Passport Health Plan will invest millions to move its headquarters to a vacant West Louisville site in what city and company leaders hope will anchor the neighborhood’s revitalization.
The nonprofit, which administers Medicaid benefits for Kentuckians, bought the property, southwest of the intersection of 18th Street and Broadway, for $9.1 million from New Bridge Development. It hopes to turn the 20-acre site into a state-of-the-art health and wellness campus.
The parcel previously was to have housed a Walmart store, but the retailer abandoned the project in October as a lawsuit against Walmart, Louisville-Jefferson County Metro Government and then-property owner NewBridge Development, was pending.
Passport, city and community leaders said Wednesday morning that they hoped the new project would draw more commerce, jobs and pride to an impoverished neighborhood.
At a press conference held at the site, near the Brown-Forman Corp. headquarters, preachers and neighborhood leaders described the plans as a “miracle on 18th Street,” “the greatest comeback in the history of West Louisville” and a “great moment in the city’s history.”
The move will bring 550 employees to the area, including 200 from Passport and 350 from Evolent Health, a Virginia-based health care consulting company, which has partnered with the Louisville nonprofit to base its Medicaid business in Louisville.
Passport CEO Mark B. Carter told the audience that he expected the companies to add up to 100 employees in the next 18 months and that he envisioned the health campus to employ about 1,000 within five years.
To help make the project possible, the city intends to provide $500,000 in job creation incentives and another $762,000 to help with land acquisition and preparation.
Carter told Insider after the meeting that Passport expected to pay back the property’s purchase price with the help of a tax increment financing district, which would generate between $2.8 million and $4 million over 20 years. Property taxes from new developments in such districts do not support general government services but are pumped back into the district. In this case, the tax dollars would help defray the cost of the $9.1 million purchase price.
In addition, Carter said that as Passport and Evolent move to the site, they hoped to be able to sell other portions of the property to businesses including grocery stores, physician offices and health clinics. As the property value appreciates, those sales, too, would help defray the cost of the initial purchase, he said.
Passport officials said after the presentation that the size and cost of its HQ had not yet been determined, though they planned for it to run along Broadway. Details will be worked out after the nonprofit seeks input through neighborhood meetings.

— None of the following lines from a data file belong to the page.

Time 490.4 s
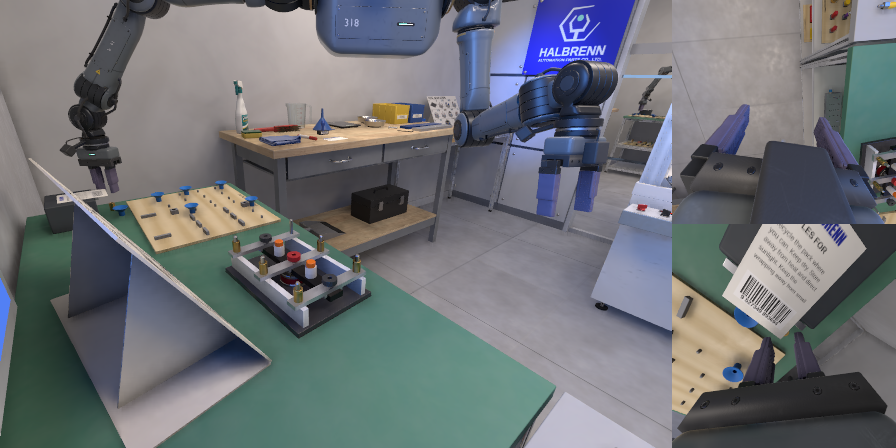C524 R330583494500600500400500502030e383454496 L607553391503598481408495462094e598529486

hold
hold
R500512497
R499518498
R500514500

The building is expected to be occupied as early as 2020. Carter said he expects a developer to pay for building construction and Passport to occupy the structure through a long-term lease.
Carter said that he was inspired to propose Passport’s move after reading a column about West Louisville from the Rev. Kevin Cosby who bemoaned the “absence of social capital, connections, role models and institutions that pass on values needed to succeed in America.”
The CEO said that Passport leaders had been talking about expanding or moving because of significant growth, but Carter said that rather than working with a broker, he thought it might be better to pick a property that would benefit the nonprofit as well as the community.
Passport has a decadeslong connection to West Louisville, where it serves 33,000 of its roughly 300,000 Kentucky customers. Carter said he ran the idea of building the HQ in West Louisville by Passport board members, and about two weeks later called Mayor Greg Fischer, who liked the idea almost immediately and pledged his office’s support. While Passport considered one other property in West Louisville, the nonprofit settled on the site at 18th and Broadway “fairly quickly,” Carter said.
Many of the speakers who followed Carter thanked the CEO for his courage and commitment. The crowd thanked Carter with frequent applause and a standing ovation.
Cosby, senior pastor at St. Stephen Church, who lead the invocation, praised the proposed investments and said they would “stimulate the economy and activate hope.”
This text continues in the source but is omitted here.